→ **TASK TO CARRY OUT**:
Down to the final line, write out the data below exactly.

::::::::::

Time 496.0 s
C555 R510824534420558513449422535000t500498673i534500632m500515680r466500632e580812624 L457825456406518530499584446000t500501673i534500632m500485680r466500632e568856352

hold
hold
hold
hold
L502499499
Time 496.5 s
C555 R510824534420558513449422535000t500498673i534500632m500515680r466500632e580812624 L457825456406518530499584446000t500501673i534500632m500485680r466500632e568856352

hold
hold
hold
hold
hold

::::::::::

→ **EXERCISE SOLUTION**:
Time 496.0 s
C555 R510824534420558513449422535000t500498673i534500632m500515680r466500632e580812624 L457825456406518530499584446000t500501673i534500632m500485680r466500632e568856352

hold
hold
hold
hold
L502499499
Time 496.5 s
C555 R510824534420558513449422535000t500498673i534500632m500515680r466500632e580812624 L457825456406518530499584446000t500501673i534500632m500485680r466500632e568856352

hold
hold
hold
hold
hold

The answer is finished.